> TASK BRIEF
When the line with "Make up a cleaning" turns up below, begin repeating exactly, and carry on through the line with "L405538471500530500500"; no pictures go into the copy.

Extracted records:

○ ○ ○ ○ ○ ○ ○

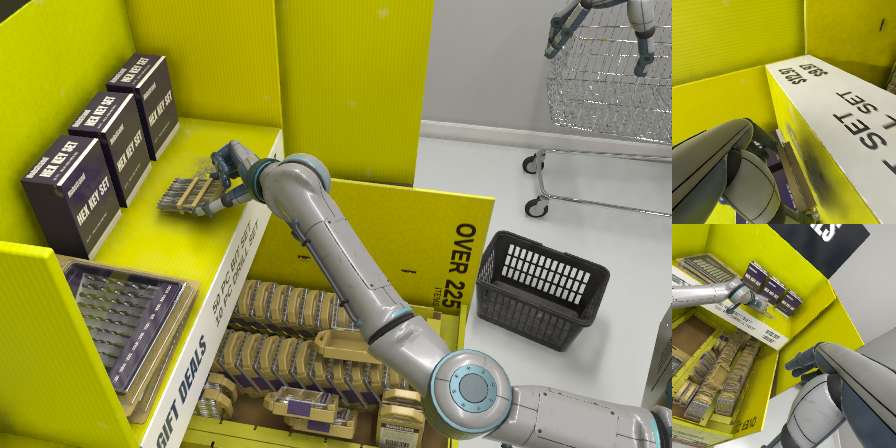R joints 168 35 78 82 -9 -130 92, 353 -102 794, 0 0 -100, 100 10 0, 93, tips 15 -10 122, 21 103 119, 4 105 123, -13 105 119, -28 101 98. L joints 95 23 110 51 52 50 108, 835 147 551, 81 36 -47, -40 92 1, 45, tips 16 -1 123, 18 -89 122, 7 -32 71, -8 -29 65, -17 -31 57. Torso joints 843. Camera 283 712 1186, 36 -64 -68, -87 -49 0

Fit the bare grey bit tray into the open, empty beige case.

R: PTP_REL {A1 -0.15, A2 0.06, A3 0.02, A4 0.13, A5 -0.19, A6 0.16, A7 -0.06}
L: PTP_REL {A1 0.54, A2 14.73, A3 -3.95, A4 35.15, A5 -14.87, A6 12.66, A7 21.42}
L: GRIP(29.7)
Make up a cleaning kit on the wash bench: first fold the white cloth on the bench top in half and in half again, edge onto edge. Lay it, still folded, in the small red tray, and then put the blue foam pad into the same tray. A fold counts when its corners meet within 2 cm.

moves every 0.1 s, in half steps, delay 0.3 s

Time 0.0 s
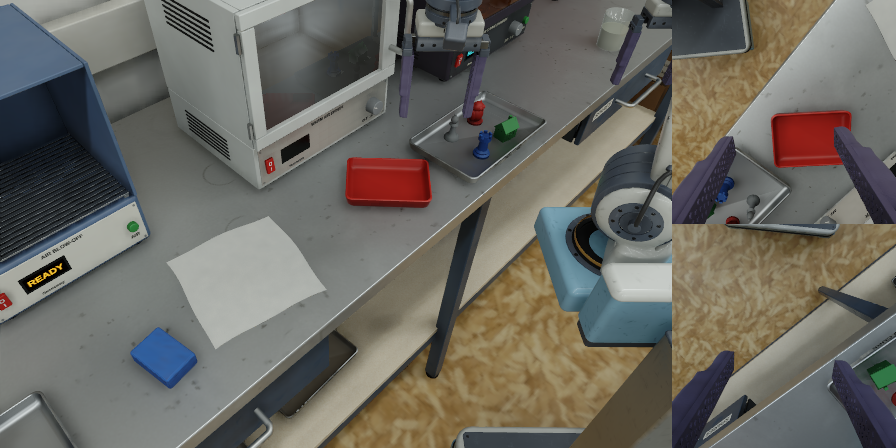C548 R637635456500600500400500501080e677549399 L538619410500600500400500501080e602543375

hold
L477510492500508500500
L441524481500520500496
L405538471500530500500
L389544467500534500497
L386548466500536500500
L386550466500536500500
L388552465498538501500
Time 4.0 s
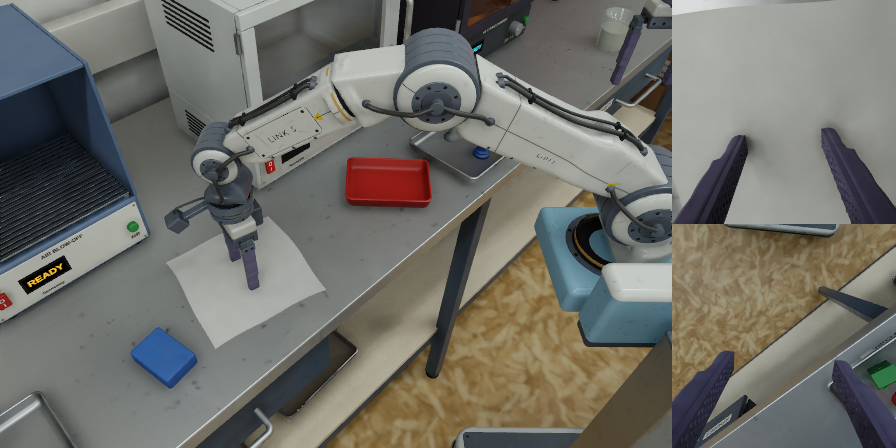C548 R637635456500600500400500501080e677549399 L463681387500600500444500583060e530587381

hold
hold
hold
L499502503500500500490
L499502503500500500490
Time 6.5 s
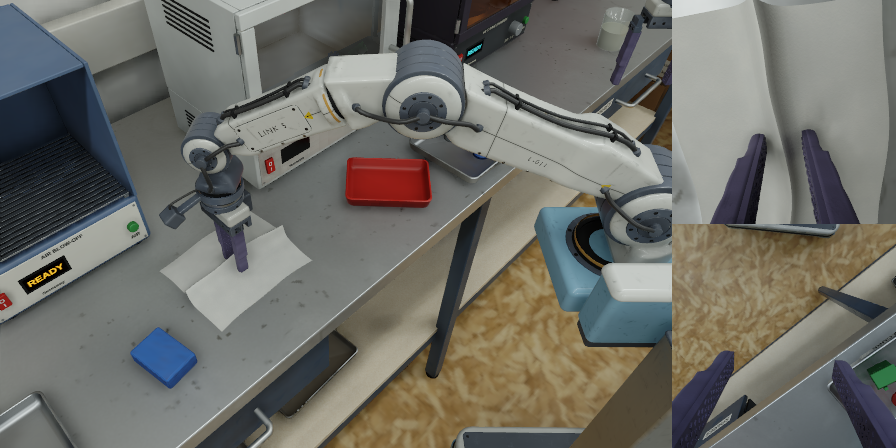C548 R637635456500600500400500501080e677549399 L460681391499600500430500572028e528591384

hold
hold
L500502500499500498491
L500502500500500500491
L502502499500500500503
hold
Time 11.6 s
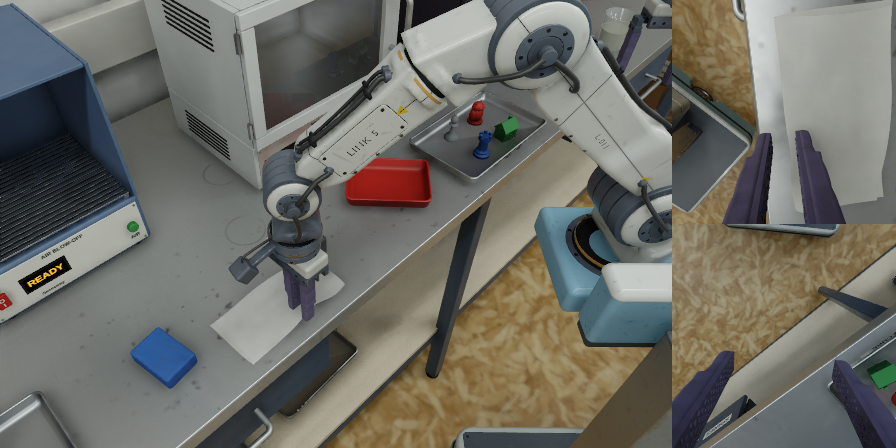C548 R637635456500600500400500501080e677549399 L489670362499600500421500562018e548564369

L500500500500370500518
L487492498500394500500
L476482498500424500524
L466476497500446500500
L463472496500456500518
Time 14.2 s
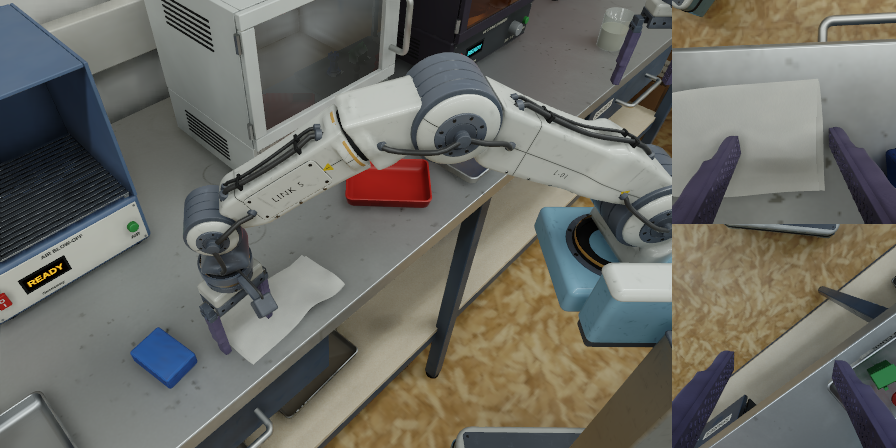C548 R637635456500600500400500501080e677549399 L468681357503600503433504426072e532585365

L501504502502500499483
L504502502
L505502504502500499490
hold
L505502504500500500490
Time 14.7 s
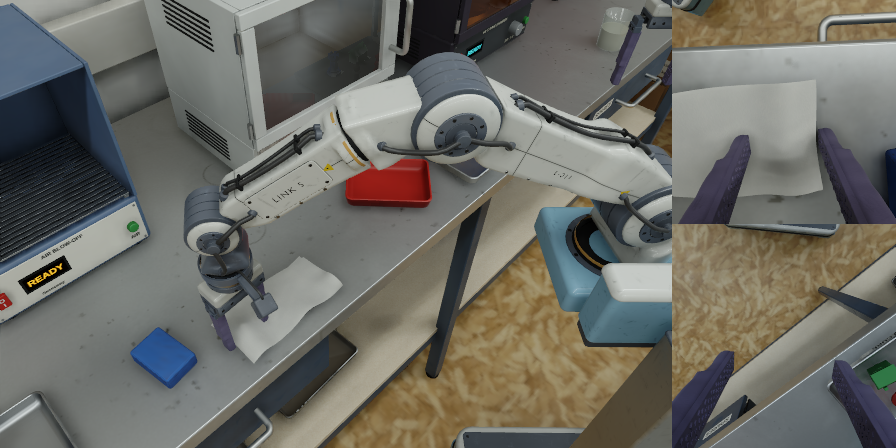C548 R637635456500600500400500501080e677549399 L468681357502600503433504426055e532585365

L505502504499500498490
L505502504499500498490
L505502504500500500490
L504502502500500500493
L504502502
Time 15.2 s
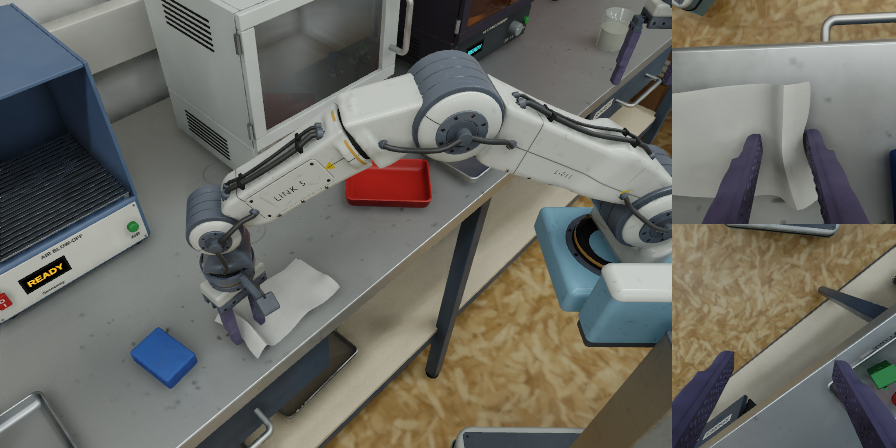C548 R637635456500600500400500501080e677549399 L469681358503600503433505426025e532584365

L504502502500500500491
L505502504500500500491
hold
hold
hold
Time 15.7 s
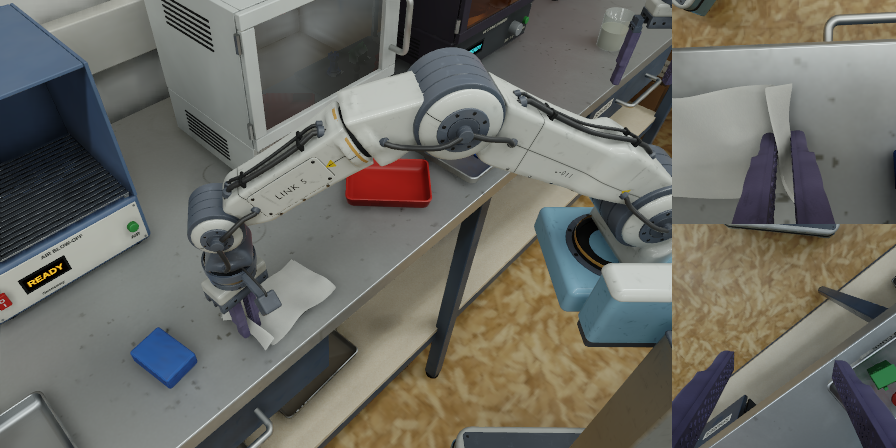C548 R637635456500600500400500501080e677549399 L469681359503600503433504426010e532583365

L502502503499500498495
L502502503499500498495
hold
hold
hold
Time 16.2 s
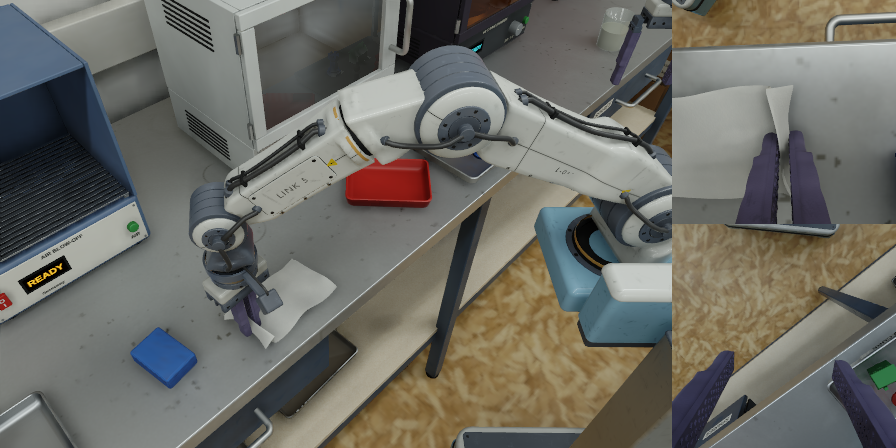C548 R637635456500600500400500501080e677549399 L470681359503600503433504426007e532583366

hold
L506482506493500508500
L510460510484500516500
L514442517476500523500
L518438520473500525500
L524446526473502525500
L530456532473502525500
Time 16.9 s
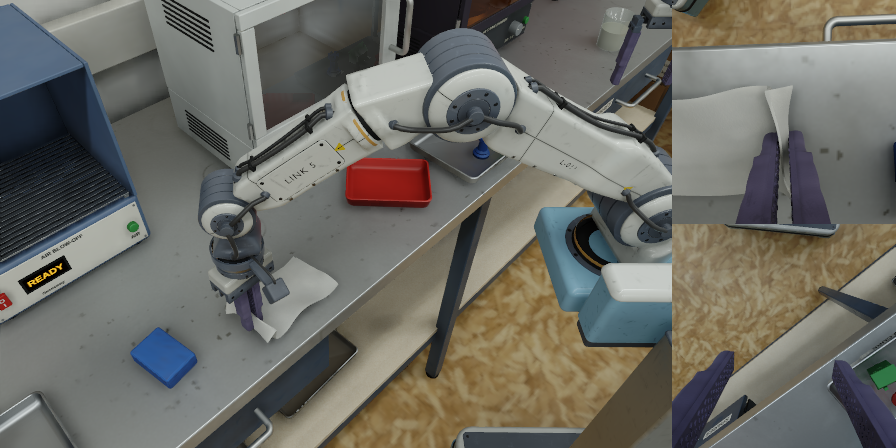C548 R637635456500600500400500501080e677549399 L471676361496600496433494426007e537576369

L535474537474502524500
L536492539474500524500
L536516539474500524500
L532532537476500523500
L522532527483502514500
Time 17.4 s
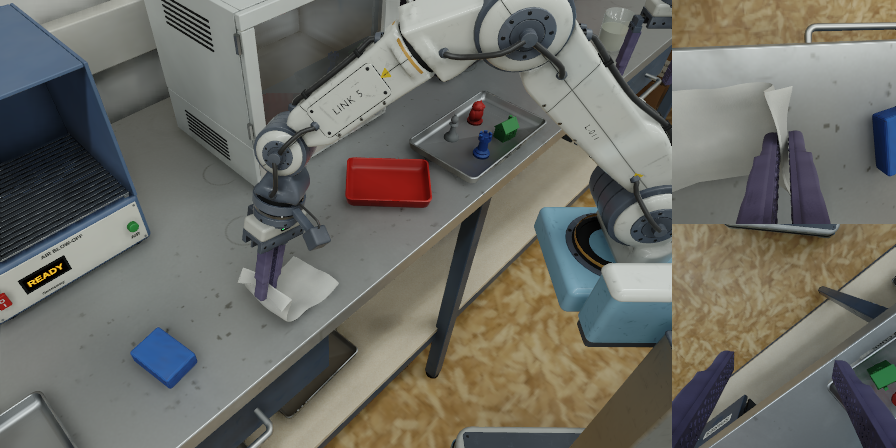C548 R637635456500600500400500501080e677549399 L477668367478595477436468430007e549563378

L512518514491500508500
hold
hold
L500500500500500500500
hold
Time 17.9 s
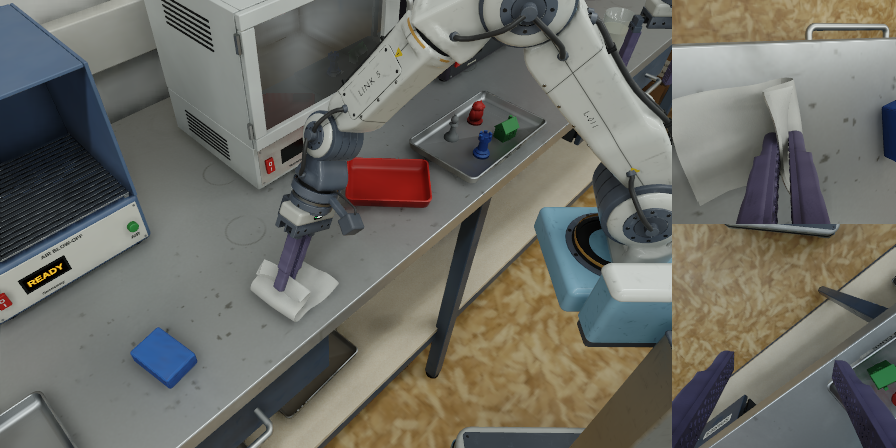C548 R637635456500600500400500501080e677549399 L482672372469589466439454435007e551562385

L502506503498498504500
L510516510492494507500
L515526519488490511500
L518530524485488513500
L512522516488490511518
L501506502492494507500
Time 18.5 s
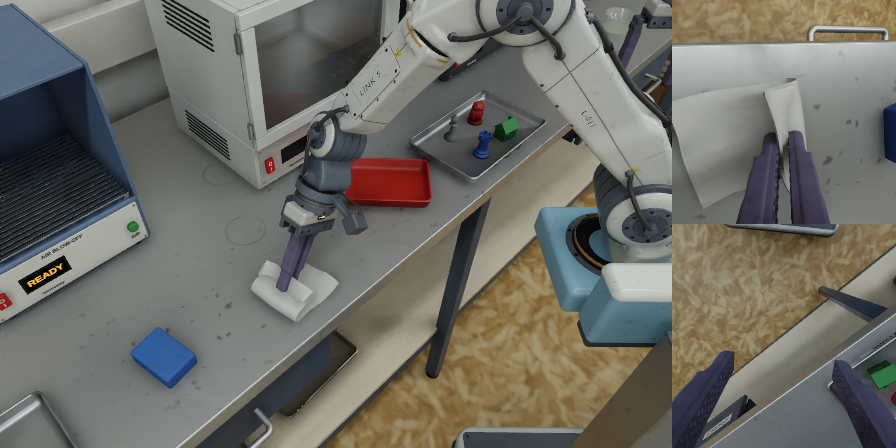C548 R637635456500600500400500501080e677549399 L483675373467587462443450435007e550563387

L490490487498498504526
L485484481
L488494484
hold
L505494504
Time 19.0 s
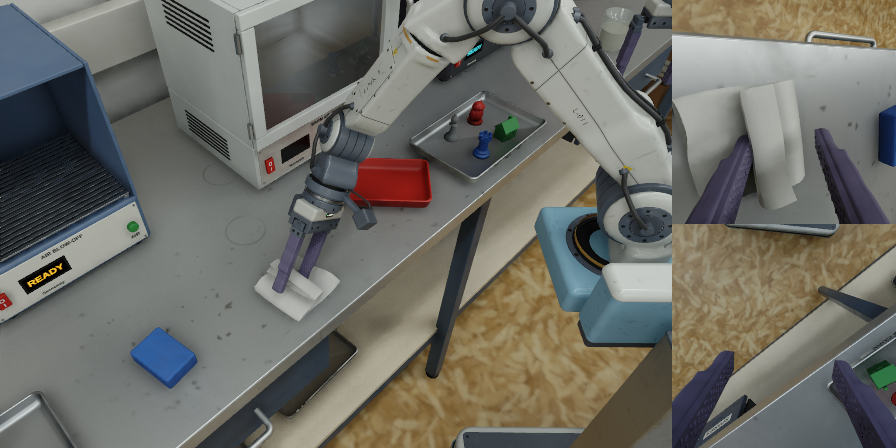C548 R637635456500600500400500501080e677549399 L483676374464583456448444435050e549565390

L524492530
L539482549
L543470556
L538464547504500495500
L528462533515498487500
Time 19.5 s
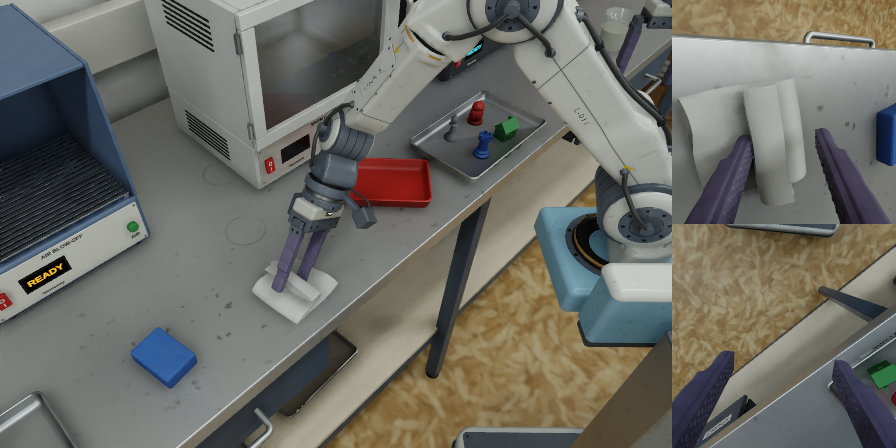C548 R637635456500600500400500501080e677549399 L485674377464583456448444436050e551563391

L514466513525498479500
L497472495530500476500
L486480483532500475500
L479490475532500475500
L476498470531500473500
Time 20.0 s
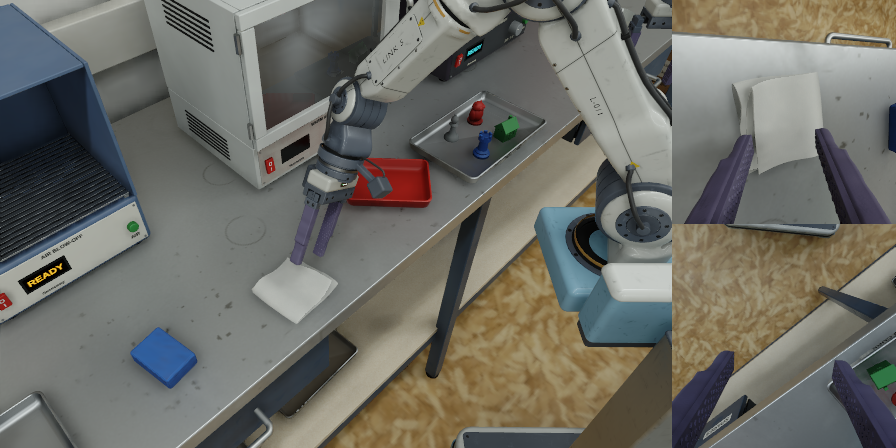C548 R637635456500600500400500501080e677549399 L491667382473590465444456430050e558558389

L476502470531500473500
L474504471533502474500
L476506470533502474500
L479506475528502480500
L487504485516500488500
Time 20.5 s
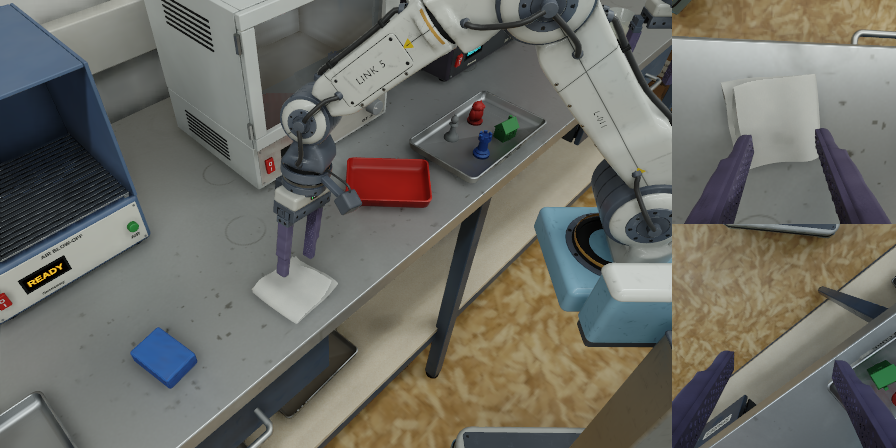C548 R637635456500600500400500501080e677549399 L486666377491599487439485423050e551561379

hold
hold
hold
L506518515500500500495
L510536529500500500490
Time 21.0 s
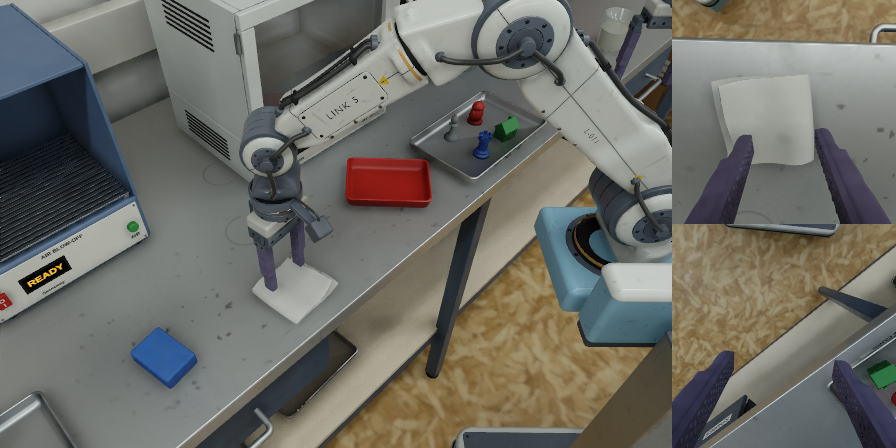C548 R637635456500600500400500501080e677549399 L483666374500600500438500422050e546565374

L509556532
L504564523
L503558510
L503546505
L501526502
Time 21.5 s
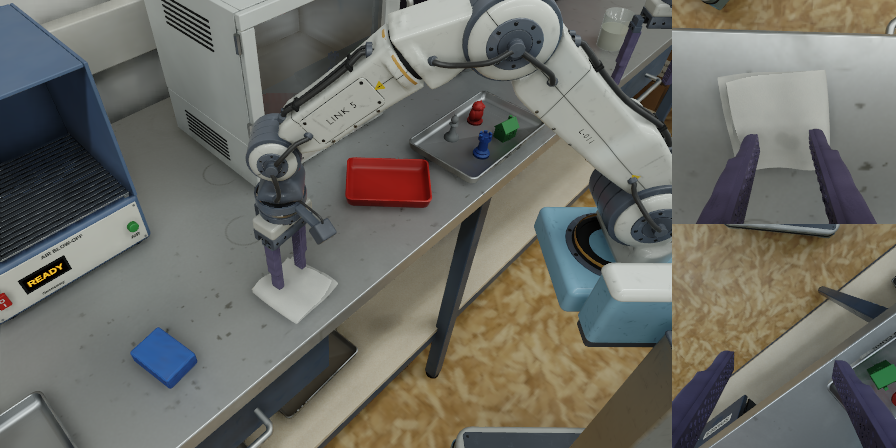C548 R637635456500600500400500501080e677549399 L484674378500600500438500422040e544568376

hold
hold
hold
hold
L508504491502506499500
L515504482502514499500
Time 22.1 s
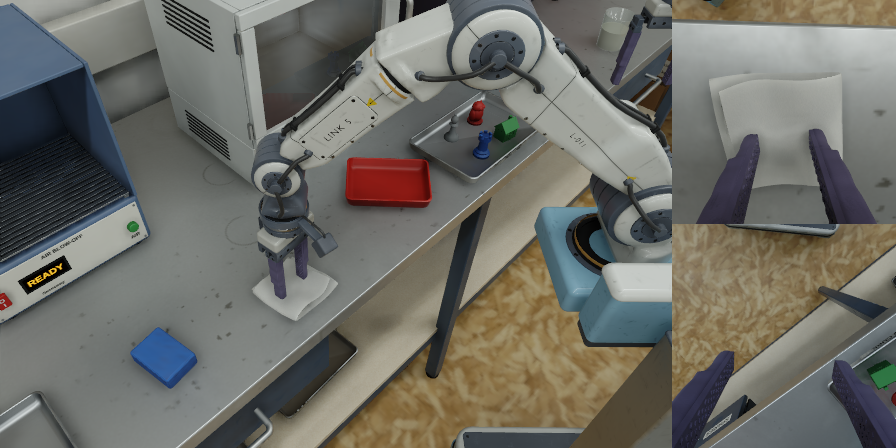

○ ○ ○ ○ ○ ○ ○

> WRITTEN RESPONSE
Make up a cleaning kit on the wash bench: first fold the white cloth on the bench top in half and in half again, edge onto edge. Lay it, still folded, in the small red tray, and then put the blue foam pad into the same tray. A fold counts when its corners meet within 2 cm.

moves every 0.1 s, in half steps, delay 0.3 s

Time 0.0 s
C548 R637635456500600500400500501080e677549399 L538619410500600500400500501080e602543375

hold
L477510492500508500500
L441524481500520500496
L405538471500530500500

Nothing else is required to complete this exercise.